In 2009, as H1N1 flu began to spread and Obama’s first HHS pick withdrew from consideration, the administration was forced to improvise. With no confirmed health secretary, Obama turned to Janet Napolitano, the Homeland Security secretary, to coordinate a plan to distribute vaccines with the CDC.
Sebelius was sworn in as HHS secretary in late April, two days after the Obama administration declared H1N1 a public health emergency.
It would be hard to mount a pandemic response without a secretary, she said. “That pressure falls on Congress,” Sebelius said. “There’s just a sense we can’t screw around with this.”

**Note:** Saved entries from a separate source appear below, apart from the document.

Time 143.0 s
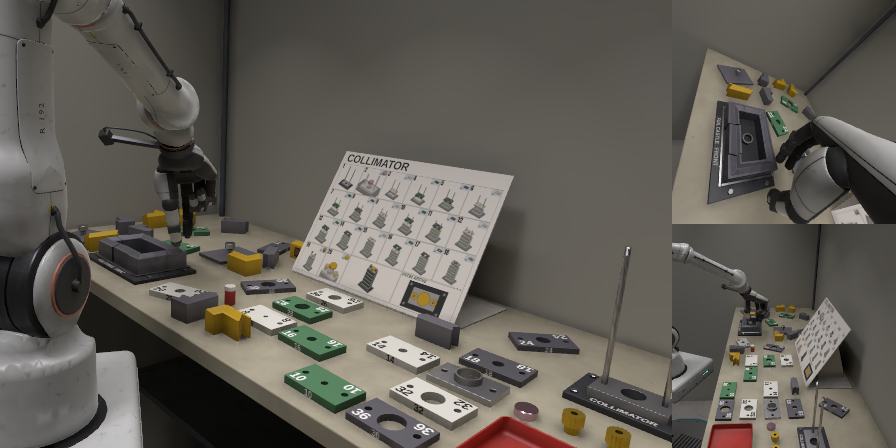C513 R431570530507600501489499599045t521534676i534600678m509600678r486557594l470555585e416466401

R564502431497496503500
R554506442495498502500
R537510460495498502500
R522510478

She also added that the Obama administration did not pursue any lower-level health appointments before confirming the secretary, a protocol that left many offices vacant. She expects Biden will follow the same process.
The Senate can, and often does, begin considering nominees before a new president is sworn in, in particular by arranging one-on-one meetings for senators and examining a nominee’s qualifications and background. Presidents Donald Trump and George W. Bush’s nominees for HHS secretary both received confirmation hearings before Inauguration Day, though Democrats later fought Trump’s nominee, then-Rep. Tom Price (R-Ga.), by boycotting his committee vote.
Republicans say that until the Senate approves what is known as an organizing resolution, which formalizes details like which senators sit on which committees, they cannot move forward with confirmation hearings.
A further complication is that while Republicans already control the two committees tasked with vetting an HHS secretary, neither chairman is staying in that job next year. Sen. Lamar Alexander of Tennessee, who runs the Health, Education, Labor and Pensions Committee, is retiring from Congress. And due to term limits, Iowa Sen. Chuck Grassley, who runs the Finance Committee, will move to a different committee.
Senate Democrats, who would take control of the confirmation process next month should they win both of Georgia’s Senate seats, praised the selection of Becerra and promised to push for a speedy process.
Becerra “has been a staunch defender of affordable health care and preexisting condition protections in the face of Trump’s attacks in court and federal regulation,” said Oregon Sen. Ron Wyden, the Finance Committee’s top Democrat. “I look forward to Attorney General Becerra’s hearing in the Finance Committee as soon as possible next year, so he is on the job quickly.”
“Xavier Becerra is a highly qualified nominee, and I will be pushing for a swift, fair confirmation so we can get to work on the serious health issues our nation faces,” said Sen. Patty Murray of Washington, the HELP Committee’s top Democrat.
If Democrats win both of the Georgia elections next month, the Senate would be evenly split 50-50, likely leading to debates about how to divide control and distracting senators from nomination hearings.
When that happened in 2001, Senate Democrats held the majority for a couple of weeks until Bush was sworn in, making Vice President Dick Cheney the tie-breaking vote and giving Republicans the majority on Jan. 20. Bush’s first HHS secretary, Tommy Thompson, was confirmed four days later.
Bill Dauster, who advised Democrats on the Senate’s procedural rules for decades, said that the split took a long time to negotiate in 2001 but that it left behind a model that senators can use today.
Senate Republicans could follow the precedent of holding hearings before the inauguration, especially due to the urgency of responding to the pandemic, Dauster said.
“If they don’t, it will clearly be foot-dragging,” he said.